In the little wooden bungalow over against, the water-works a light had been kindled and gleamed out in a red streak across the Plain. Other lights were beginning to flicker also from all points of the compass, save only where a long strip of jungle lay like a blot upon the face of the earth. But the red light burned the steadiest of them all.

It came from the shaded lamp of an Englishman, and beneath it with stubborn, square-jawed determination the Englishman sat at work.

Very steadily his hand moved over the white paper, and the face that was bent above it never varied—a face that still possessed something of the freshness of youth though the set of the lips was firm even to sternness and the line of the chin was hard. He never raised his eyes as he worked except to refer to the notebook at his elbow. The passage of time seemed of no moment to him.
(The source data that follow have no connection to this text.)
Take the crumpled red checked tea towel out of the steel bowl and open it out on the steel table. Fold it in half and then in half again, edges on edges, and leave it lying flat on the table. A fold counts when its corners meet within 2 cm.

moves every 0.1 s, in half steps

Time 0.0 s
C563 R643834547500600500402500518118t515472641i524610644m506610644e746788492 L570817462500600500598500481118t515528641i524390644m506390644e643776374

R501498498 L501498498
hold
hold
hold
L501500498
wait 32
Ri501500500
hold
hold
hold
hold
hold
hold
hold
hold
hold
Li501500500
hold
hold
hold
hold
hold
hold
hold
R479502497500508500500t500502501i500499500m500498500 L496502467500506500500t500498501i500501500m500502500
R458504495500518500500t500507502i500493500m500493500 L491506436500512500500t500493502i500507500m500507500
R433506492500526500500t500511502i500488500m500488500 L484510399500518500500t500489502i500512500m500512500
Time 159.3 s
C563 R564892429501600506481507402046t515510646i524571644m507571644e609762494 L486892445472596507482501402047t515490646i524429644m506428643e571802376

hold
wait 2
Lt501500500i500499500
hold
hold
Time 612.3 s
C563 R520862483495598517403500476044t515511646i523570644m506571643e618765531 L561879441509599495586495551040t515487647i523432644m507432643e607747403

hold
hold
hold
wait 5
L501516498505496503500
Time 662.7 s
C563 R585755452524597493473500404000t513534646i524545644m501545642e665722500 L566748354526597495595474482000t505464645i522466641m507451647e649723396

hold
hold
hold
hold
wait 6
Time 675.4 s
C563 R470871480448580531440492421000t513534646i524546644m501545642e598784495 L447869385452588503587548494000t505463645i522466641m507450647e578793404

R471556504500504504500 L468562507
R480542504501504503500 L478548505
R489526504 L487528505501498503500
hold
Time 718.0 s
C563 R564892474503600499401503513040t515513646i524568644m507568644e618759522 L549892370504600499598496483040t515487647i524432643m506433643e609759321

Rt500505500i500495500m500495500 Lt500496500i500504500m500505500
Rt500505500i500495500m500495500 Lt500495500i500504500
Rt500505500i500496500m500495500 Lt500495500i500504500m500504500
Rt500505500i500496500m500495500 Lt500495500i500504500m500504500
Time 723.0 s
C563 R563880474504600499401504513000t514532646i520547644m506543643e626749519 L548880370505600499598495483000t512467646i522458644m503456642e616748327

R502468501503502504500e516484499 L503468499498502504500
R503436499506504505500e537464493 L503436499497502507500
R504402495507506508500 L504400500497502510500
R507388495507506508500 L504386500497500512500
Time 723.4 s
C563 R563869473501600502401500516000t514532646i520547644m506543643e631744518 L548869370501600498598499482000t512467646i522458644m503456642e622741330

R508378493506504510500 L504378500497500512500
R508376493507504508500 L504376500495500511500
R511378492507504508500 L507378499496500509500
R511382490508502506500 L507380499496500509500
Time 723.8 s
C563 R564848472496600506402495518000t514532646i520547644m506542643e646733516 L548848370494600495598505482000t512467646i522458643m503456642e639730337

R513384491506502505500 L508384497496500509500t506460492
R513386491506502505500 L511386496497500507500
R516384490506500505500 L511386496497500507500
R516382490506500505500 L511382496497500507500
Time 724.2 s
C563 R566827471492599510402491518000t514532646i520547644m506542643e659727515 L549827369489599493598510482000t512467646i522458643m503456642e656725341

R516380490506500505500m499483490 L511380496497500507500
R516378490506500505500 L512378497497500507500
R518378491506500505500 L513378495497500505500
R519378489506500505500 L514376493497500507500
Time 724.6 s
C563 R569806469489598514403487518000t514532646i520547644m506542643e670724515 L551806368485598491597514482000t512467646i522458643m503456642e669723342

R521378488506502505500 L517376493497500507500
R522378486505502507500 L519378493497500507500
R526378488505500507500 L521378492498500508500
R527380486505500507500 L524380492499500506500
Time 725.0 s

Yet at the soft opening of the door, he did look up for an instant, a gleam of expectancy upon his face that died immediately.

"All right, Sammy, directly," he said, returning without pause to his work.

Sammy, butler, bearer, and general factotum, irreproachable from his snowy turban to his white-slippered feet, did not take the hint to retire, but stood motionless just inside the room, waiting with statuesque patience till his master should deign to bestow upon him the favour of his full attention.

After a little Will Musgrave realised this, and with an abrupt sigh sat back in his chair and rubbed his hand across his forehead.

"Well?" he said then. "You needn't trouble to tell me that the mail has passed, for I heard the fellow half an hour ago. Of course there were no letters?"

The man shook his head despondingly. "No letters, sahib."

"Then what do you want?" asked Will, beginning to eye his work again.